Future Directions: Evaluate GPR68 inhibition in diverse ARDS models (infectious and sterile) and initiate translational safety/pharmacology studies toward early-phase clinical trials.

3. Plasminogen-cyclodextrin aerosol for ARDS: activity retention in simulated oxygen therapy and inflammation-triggered clot lysis.

67.5Level VCase seriesInternational journal of pharmaceutics · 2025PMID: 41192596

Complexing plasminogen with HP-β-cyclodextrin protected oxidation-prone residues, preserved >95% enzymatic activity post-nebulization under oxygen flow, and achieved lung-depositable aerosol characteristics (MMAD ~2.1 μm, FPF ~84%).
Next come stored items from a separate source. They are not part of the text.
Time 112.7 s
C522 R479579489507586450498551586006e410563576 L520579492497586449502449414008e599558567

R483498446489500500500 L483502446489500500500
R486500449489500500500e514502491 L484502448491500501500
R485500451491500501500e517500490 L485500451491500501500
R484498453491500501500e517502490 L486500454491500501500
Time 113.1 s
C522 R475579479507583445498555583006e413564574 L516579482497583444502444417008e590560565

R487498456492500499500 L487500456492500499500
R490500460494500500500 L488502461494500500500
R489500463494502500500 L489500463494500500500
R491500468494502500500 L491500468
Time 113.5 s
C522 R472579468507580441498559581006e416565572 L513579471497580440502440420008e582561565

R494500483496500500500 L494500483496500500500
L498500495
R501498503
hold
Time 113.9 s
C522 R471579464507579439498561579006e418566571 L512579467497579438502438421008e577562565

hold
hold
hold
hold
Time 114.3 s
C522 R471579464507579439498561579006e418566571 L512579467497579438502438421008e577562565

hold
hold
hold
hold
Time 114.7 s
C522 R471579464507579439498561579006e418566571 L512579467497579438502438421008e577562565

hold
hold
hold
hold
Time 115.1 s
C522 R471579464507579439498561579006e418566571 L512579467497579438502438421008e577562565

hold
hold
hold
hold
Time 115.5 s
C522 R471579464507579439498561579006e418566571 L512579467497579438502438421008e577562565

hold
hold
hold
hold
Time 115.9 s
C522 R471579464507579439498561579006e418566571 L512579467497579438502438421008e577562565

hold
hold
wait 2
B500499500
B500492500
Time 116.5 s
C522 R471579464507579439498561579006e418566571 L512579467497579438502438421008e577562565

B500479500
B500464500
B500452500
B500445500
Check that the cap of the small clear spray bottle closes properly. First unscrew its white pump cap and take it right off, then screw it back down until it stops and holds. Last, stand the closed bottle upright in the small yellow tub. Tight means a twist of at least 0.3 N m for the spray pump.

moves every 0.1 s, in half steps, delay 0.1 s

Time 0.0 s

The formulation lysed human clots in both urokinase-triggered and cell-activated models, supporting translational potential for ARDS fibrin burden.

Impact: Demonstrates a practical hospital-ready inhalable fibrinolytic that withstands oxygen-rich delivery, addressing a key barrier to local fibrinolysis in ARDS.

Clinical Implications: Supports development of inhaled plasminogen therapy to target alveolar fibrin in ARDS, potentially improving oxygenation while limiting systemic bleeding risk compared with systemic thrombolysis.

Key Findings

  • HP-β-CD complexation shielded oxidation-sensitive methionines, confirmed by spectroscopy and FT-IR; in silico modeling showed HP-β-CD binding near methionine residues.
  • Post-nebulization enzymatic activity under oxygen flow remained >95% with HP-β-CD vs ~57% for unprotected plasminogen.
  • Aerosol metrics favored lung deposition: MMAD ~2.1 μm and FPF ~84% via mesh nebulization.
  • Human clot lysis was achieved in both urokinase-triggered and LPS-macrophage–activated models; D-dimer confirmed fibrinolysis.

Methodological Strengths

  • Convergent validation using spectroscopy, FT-IR, and computational docking for mechanistic protection.
  • Integrated aerodynamic characterization with functional enzymatic and cell-activated clot lysis assays.

Limitations

  • No in vivo ARDS or safety data; translational efficacy in the injured lung remains untested.
  • Repurposed eye-drop formulation requires regulatory pathway and device–drug compatibility validation.

Future Directions: Evaluate safety, lung distribution, and efficacy in ARDS animal models under oxygen therapy and initiate early clinical feasibility studies.